Chicago Should Align its Electoral Calendar with Normal Cycles
Estimated reading time: 2.5 minutes (526 words)
A recent opinion poll found Mayor Brandon Johnson’s approval rating was a dismal 29 percent. For comparison, President Biden’s approval rating in the RealClearPolitics average for the period between January 16 and February 12 was 40 percent. Former President Trump’s approval at the same point in his presidency was 45 percent.
Mayor Johnson’s apocalyptic numbers were credited by the poll to disapproval on education policy, migrants, housing, and crime. These numbers are terrible, but Chicago’s off-cycle election process (i.e., not tied to the federal election calendar) makes it more difficult than it needs to be for the city to choose the best leader for the job.
In the election won by Brandon Johnson turnout was up over 2019, but still fairly low by other standards: 613,795 people voted out of a pool of 1,587,153 registered voters, for a turnout of 38.67 percent. This was five percentage points and almost 87,000 more voters than when Lori Lightfoot won the office in 2019.
But compared to turnout in on-cycle elections, those numbers are abysmal. In Chicago, no on-cycle election in the past 24 years has dipped below 70 percent turnout, which is also as far back as the Chicago Board of Elections’ online archive goes. For those curious, the lowest turnout election was 2000 which came in at 70.22 percent, and the highest was 2012 at 75.41 percent.
More people voted just for President Obama’s reelection bid (853,102) than who voted at all in the most recent mayoral election. Looked at another way, just 20 percent of registered voters chose the next mayor. That’s a problem, and it’s one that leads directly to many of the issues the city is trying to navigate today.
Off-cycle elections depress turnout and, according to recent research, tend to elect governments misaligned with their constituents.
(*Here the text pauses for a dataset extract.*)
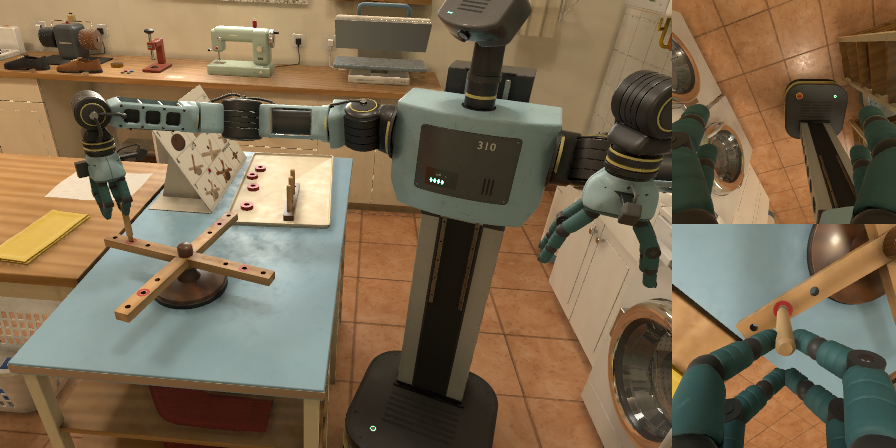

A 2020 study by researchers at Boston College used school board election data to examine the effects that on-cycle and off-cycle elections had on winning candidates and their relationships with constituents. They found that on-cycle elections are “far more likely” to produce better alignment.
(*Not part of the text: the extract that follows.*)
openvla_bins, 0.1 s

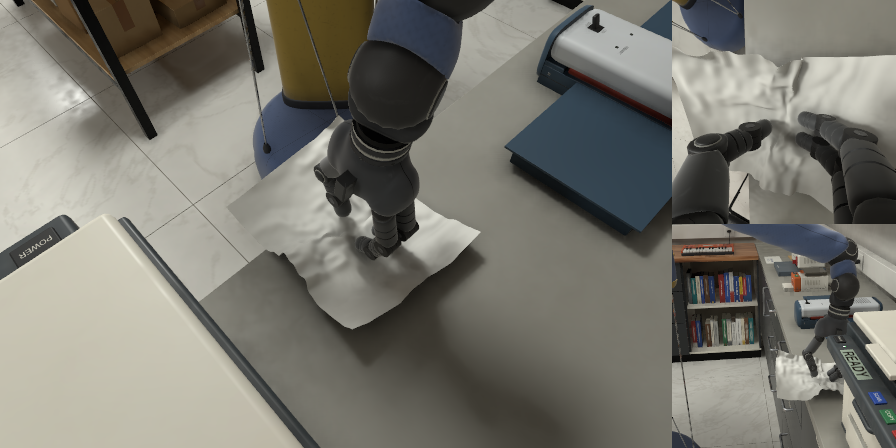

And really, why wouldn’t that be the case? On a basic level, on-cycle elections produce larger turnout, which is another way of saying there is a larger sample size of constituents to draw from. When 30 percent or more people vote on-cycle than off the results will certainly be different. Why on-cycle elections produce higher turnout is debatable — but the data don’t lie.
The data were not lying, either, before the most recent mayoral election. The issue that Paul Vallas centered his campaign on — crime — was cited by a majority (54 percent) of Chicago voters as their top issue just over one week before the election, according to a Manhattan Institute poll released at the time. That same poll found Vallas with a 5 point lead heading into the election.
Of course, Johnson’s rock-bottom numbers could all be self-inflicted, and indeed, some of them are. Changing when elections are held would do nothing to change the challenges now facing the city. But maybe, changing elections can give the city a better opportunity at picking the right leader for the moment.